巨大霊体との戦いでファントムドローンに攻撃されて、血まみれの陰陽師達を目の当たりにした事を思い出し、決意する。
「これは阻止しよう、未来霊を倒そう! 」
「亡霊達のスキルは人を傷付けられない、生きてる人間に危害を加えない事は......彼らが寧(むし)ろ誇りに思う位なのに、それを兵器に採用するとか言語道断だよ! 」
水の塊のユナはその言葉を聞くと、未来霊の今回のイベントでの未来霊対策の詳細を語りだした。

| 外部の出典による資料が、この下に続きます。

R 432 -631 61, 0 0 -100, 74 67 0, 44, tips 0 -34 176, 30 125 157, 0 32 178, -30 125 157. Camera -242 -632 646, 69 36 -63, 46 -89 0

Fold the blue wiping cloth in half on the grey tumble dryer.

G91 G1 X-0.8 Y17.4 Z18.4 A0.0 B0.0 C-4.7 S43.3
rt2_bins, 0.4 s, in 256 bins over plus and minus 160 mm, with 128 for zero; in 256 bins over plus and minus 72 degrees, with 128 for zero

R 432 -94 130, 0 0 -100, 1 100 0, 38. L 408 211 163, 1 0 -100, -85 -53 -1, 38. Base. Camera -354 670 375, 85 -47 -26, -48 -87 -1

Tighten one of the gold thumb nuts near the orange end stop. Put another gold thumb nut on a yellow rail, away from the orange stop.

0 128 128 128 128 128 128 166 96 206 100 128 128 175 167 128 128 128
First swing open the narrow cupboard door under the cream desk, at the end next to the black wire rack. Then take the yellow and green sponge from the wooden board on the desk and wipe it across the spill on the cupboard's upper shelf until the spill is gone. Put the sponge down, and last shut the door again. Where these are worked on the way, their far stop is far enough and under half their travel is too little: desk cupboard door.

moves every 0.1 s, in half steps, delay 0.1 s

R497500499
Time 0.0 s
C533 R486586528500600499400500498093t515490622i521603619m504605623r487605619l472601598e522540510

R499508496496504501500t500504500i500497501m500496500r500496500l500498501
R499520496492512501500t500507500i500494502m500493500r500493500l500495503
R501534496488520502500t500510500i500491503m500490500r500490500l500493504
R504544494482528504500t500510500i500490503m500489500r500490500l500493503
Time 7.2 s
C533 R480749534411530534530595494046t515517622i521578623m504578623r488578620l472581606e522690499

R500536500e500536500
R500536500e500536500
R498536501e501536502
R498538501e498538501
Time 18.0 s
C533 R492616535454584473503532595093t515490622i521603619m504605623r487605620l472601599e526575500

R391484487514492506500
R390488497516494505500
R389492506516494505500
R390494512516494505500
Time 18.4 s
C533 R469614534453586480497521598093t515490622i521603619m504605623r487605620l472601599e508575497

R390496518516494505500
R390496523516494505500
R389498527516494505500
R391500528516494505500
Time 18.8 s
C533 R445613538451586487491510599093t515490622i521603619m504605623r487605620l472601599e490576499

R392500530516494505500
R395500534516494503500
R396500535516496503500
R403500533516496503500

「まず......フォッカーさんは隔離、カンチョウも裏方から出てこない様に、ねぱたさんは未来霊との接触を出来るだけ回避」
「パルドさんやドクは現状待機、そしてラマーさんはFXの今夜のポジションを一つも取らせない事......またダマシに会って資産を溶かすわ」
(さらっとラマーさんをディスってる!? )
ユナの未来を超えた突っ込みが入る。
水の塊のユナによる対策が提案される、だがあまり時間がないのか簡略的な対応策しか出てこない。

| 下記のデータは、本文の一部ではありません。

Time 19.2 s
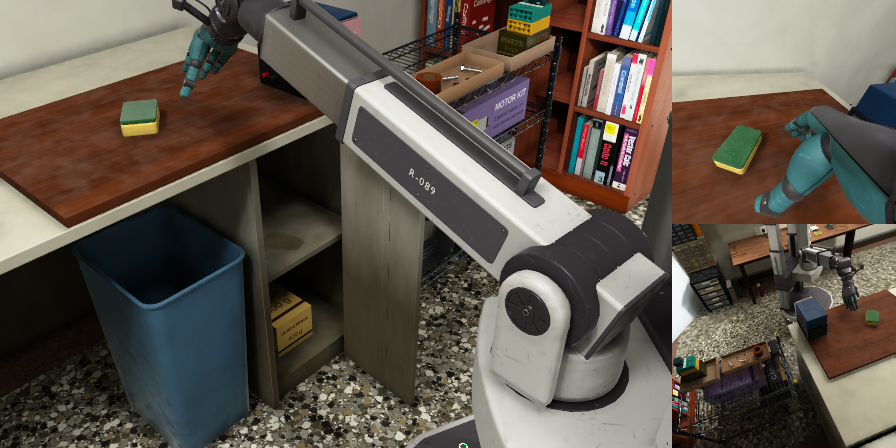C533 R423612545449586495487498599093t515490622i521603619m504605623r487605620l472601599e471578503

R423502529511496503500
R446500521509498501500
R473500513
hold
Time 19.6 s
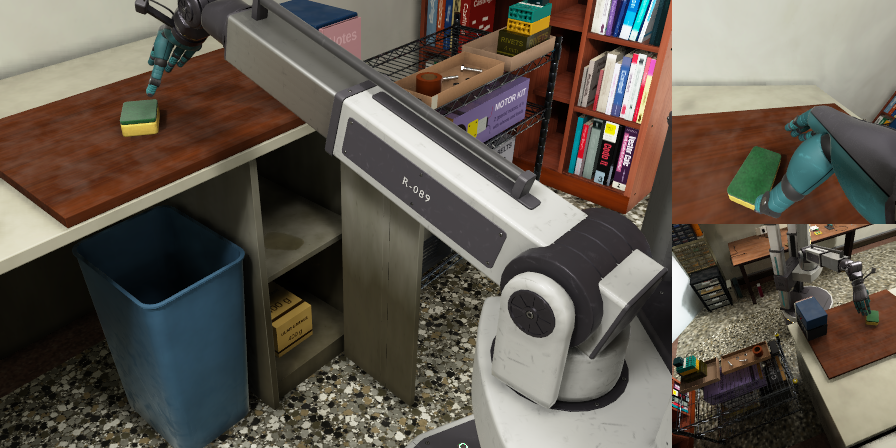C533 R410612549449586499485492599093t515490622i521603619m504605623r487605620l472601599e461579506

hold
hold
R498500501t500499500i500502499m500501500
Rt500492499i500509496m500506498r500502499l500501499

「フォッカーを使って奴らを誘き出す様な事はしないで、未来霊も馬鹿じゃないの」
「≪スキル狩り≫をしに行く時点で相当強力な戦闘能力を有している筈よ......」
形成している水の塊が揺らぐ。
すると水の塊のユナはゆっくり形が崩れだしてきた。
「 !! 」
ユナが慌てる、もっと聞きたい事が沢山有るのだ。
「待って、まだ崩れないで!! 」
「......時間切れね、でも機会がない訳じゃないわ、次の新月まで術が使用出来ないから、会えない訳じゃない......だけど」
水の塊のユナの言葉に紀伊ママが察する。
「そうね......次に会うなら、ディルムンが終わってしまった後ね」
つまり......これだけの情報と対策で、未来霊を撃破しなければならないのである。

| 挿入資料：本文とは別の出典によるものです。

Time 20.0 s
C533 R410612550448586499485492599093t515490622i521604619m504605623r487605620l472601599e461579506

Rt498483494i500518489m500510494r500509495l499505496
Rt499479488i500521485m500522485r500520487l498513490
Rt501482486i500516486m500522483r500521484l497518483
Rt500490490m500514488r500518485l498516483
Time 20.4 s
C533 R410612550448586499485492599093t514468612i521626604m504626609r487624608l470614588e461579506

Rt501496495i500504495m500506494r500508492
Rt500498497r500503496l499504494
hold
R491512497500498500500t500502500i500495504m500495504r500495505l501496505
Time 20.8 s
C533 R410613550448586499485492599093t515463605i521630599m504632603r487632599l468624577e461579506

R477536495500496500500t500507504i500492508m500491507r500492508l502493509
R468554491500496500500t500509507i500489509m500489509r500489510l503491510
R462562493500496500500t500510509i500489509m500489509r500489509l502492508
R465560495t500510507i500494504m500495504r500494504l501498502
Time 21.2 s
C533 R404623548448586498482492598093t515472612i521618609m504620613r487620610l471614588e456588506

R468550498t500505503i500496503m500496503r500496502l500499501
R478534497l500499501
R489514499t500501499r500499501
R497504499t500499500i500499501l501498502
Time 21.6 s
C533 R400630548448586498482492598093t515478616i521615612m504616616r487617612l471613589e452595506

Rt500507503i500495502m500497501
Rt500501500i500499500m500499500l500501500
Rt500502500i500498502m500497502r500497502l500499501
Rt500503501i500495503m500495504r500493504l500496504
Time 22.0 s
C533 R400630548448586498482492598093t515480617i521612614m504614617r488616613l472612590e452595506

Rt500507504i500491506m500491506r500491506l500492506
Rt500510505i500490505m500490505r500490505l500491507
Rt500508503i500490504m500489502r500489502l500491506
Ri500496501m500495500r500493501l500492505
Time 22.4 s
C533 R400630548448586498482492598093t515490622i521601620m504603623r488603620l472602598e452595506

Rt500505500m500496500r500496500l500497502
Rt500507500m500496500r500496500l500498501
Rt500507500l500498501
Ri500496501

「あっ......まだザジ君をどうさせるか決まってない! ザジ君のスキルもかなりヤバイ筈だよ! 」
ユナがそう言った瞬間......水の塊のユナは何か反応を見せた!
「ザジ君......?」
「ザジ君ですって?! 」
それは明らかに動揺の声だ!
未来を知るユナがザジの存在に驚いている!
ユナは困惑する。
(......?)
水の塊のユナは急にユナにしがみついた!
「うわっ!? 何? どうしたの? 」
驚くユナ、水の塊のユナは崩れる体を気にもせず、崩れる手をユナから離した後、その場で立ちすくす。
「ザジ君が......消えてない!? 」
水の塊のユナは崩れる間際まで来ている。
そしてこう言った。
「ザジ君は......久遠坂シラと"相討ち"になった筈よ......」
「えっ......」
その言葉に驚くユナ。
その言葉が示す事......
水の塊のユナは言う。
「私の知る過去と時間軸が変わっている!! 」
それは世界改変の始まりを意味する......
想定を超えた結果だったのである。